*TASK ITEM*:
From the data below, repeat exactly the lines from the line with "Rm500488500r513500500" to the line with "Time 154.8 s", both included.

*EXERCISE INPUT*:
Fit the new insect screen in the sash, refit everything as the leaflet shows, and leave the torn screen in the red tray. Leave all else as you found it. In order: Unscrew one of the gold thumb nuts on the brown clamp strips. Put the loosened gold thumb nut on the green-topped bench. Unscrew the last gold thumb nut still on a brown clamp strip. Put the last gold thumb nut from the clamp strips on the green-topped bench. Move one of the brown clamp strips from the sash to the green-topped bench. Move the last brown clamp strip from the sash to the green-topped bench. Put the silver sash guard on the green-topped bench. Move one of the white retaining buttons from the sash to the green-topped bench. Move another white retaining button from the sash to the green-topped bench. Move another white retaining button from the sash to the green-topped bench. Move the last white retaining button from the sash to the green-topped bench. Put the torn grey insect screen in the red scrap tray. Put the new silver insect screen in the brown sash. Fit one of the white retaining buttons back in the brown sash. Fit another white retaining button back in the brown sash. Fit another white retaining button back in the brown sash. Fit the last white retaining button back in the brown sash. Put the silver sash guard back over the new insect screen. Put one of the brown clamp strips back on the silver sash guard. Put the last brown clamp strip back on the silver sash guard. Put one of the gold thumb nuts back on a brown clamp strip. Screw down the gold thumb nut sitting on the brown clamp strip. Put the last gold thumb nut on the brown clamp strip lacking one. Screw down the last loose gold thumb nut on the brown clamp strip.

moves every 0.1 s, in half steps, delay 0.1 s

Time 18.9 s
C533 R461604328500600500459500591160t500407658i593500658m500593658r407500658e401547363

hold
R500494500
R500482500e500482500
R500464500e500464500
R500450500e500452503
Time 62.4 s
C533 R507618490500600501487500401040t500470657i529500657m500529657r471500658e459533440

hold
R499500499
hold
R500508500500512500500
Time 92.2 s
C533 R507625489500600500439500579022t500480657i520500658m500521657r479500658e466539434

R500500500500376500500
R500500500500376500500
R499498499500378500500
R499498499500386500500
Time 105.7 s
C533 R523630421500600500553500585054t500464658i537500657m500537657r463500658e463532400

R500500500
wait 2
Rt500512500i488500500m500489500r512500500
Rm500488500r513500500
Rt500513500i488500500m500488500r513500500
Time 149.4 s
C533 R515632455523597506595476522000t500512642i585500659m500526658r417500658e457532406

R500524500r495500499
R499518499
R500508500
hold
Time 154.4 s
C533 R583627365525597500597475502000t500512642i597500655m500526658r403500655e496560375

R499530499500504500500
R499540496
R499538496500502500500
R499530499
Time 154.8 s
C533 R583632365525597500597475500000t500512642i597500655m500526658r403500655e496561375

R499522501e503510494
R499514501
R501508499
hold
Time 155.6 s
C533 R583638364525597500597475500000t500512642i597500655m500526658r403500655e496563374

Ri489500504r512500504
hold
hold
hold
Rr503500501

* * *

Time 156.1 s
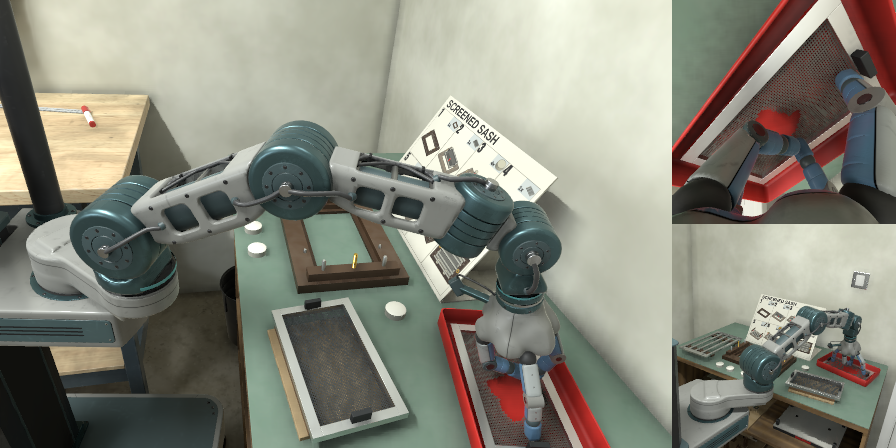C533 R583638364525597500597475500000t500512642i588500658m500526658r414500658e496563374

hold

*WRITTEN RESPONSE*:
Rm500488500r513500500
Rt500513500i488500500m500488500r513500500
Time 149.4 s
C533 R515632455523597506595476522000t500512642i585500659m500526658r417500658e457532406

R500524500r495500499
R499518499
R500508500
hold
Time 154.4 s
C533 R583627365525597500597475502000t500512642i597500655m500526658r403500655e496560375

R499530499500504500500
R499540496
R499538496500502500500
R499530499
Time 154.8 s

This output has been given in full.